EARLIER THIS YEAR, there was a moment of escalated violence in Palestine/Israel when US liberals and leftists seemed momentarily more aware of the conflict. A common thread in the public statements I encountered, on social media and in conversation, was that we should no longer describe the colonization of Palestine as “complicated.”

 

In 2011, the theorist Peter T. Coleman presented a framework for understanding intractable conflicts: 95 percent of conflicts respond to mediation and negotiation efforts and can typically be deescalated. But five percent of conflicts seem to get worse when mediators step in. These are in fact, so complicated, that they begin to take on an irresistible, cyclonic quality, pulling people — even those far from the site of conflict — closer to the fear and rage at the center of the situation, forcing everyone to firmly take a side.

 

This is why Americans with otherwise conciliatory politics and/or limited interest in foreign policy will walk out of a dinner party or scream at a relative over what’s happening in Palestine.
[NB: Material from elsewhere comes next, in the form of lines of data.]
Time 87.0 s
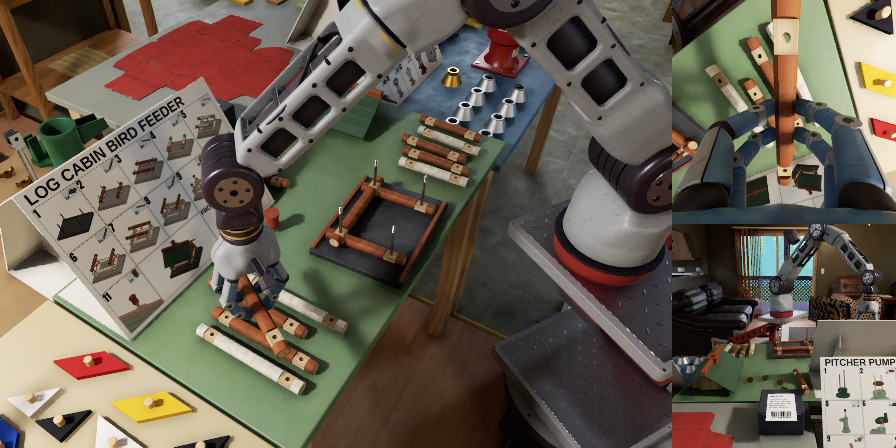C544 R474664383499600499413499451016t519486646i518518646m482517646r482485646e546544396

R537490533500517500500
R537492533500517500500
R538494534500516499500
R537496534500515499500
Zionists will say it’s antisemitism, but Coleman would say (I imagine) that antisemitism is merely one of dozens of polarizing dynamics that create the groundwork for intractability.

 

In his ambitious new book, The Way Out, Coleman applies this lens of intractable polarization to the US political system. In broadly tracing what other pundits and political scientists have made of polarization, Coleman warns that it is not simply social media, Donald Trump, or money in politics that has created our current fractured society. The Way Out holistically catalogs the existing literature on polarization, spanning from biological tendencies toward tribalism, social and interpersonal patterns of political segregation, competition frameworks in corporate culture, and histories of racism and economic deprivation, all the way through policies and procedures like gerrymandering and the Citizens United Supreme Court case.

 

Coleman is not a pundit; he is a negotiation expert and social scientist, and he comes across as wanting to make change rather than a clever point. He uses a relatively new model called dynamical systems theory, taken up across disciplines to analyze how complex systems — ranging from biomes to financial markets to an individual’s mental health — stabilize or shift.